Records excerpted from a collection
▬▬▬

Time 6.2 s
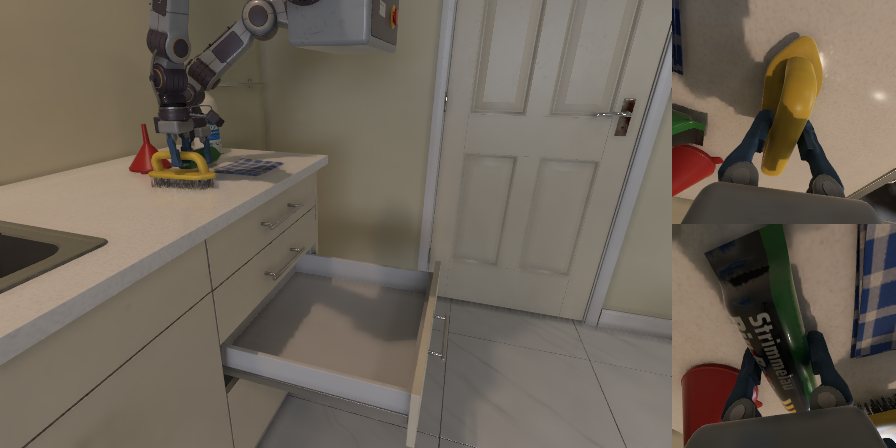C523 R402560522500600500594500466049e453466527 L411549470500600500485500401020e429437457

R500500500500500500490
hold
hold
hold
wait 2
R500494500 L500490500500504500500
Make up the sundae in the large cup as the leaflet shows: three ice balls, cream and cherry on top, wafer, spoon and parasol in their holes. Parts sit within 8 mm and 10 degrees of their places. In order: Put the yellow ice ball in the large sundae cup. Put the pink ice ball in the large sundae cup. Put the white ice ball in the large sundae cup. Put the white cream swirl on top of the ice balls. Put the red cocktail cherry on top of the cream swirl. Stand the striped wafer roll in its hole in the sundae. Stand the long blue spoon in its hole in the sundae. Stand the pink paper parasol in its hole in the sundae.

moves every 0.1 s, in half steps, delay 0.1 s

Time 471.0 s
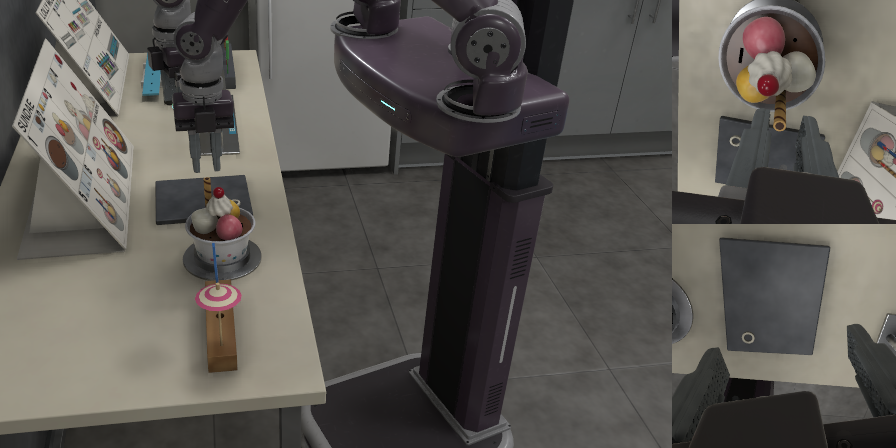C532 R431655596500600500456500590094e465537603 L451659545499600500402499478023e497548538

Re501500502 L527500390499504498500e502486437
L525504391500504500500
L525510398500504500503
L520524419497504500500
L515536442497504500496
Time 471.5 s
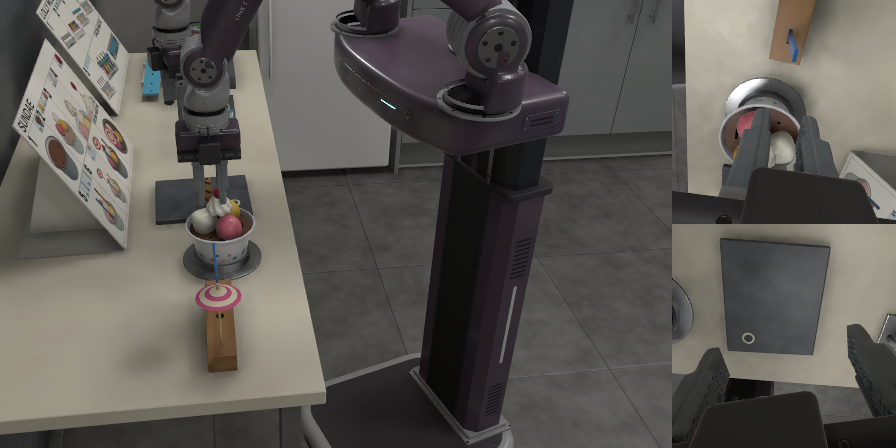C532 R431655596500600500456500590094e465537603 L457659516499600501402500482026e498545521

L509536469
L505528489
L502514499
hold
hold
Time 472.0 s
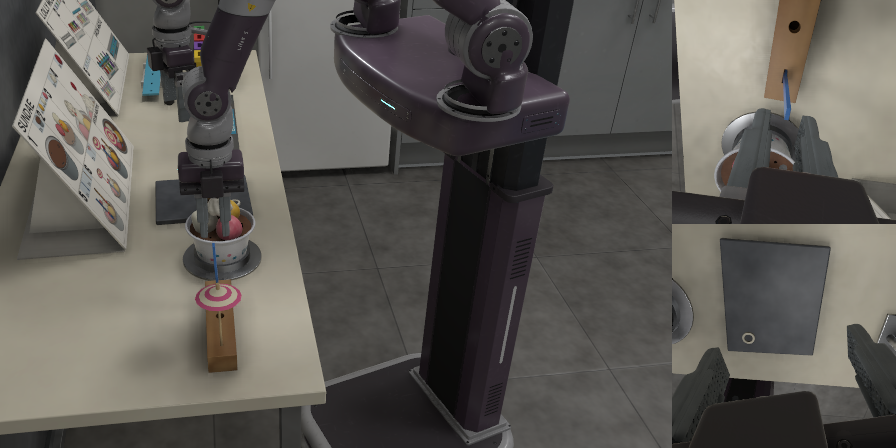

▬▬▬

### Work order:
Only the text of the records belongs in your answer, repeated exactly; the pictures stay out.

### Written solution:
Time 6.2 s
C523 R402560522500600500594500466049e453466527 L411549470500600500485500401020e429437457

R500500500500500500490
hold
hold
hold
wait 2
R500494500 L500490500500504500500
Make up the sundae in the large cup as the leaflet shows: three ice balls, cream and cherry on top, wafer, spoon and parasol in their holes. Parts sit within 8 mm and 10 degrees of their places. In order: Put the yellow ice ball in the large sundae cup. Put the pink ice ball in the large sundae cup. Put the white ice ball in the large sundae cup. Put the white cream swirl on top of the ice balls. Put the red cocktail cherry on top of the cream swirl. Stand the striped wafer roll in its hole in the sundae. Stand the long blue spoon in its hole in the sundae. Stand the pink paper parasol in its hole in the sundae.

moves every 0.1 s, in half steps, delay 0.1 s

Time 471.0 s
C532 R431655596500600500456500590094e465537603 L451659545499600500402499478023e497548538

Re501500502 L527500390499504498500e502486437
L525504391500504500500
L525510398500504500503
L520524419497504500500
L515536442497504500496
Time 471.5 s
C532 R431655596500600500456500590094e465537603 L457659516499600501402500482026e498545521

L509536469
L505528489
L502514499
hold
hold
Time 472.0 s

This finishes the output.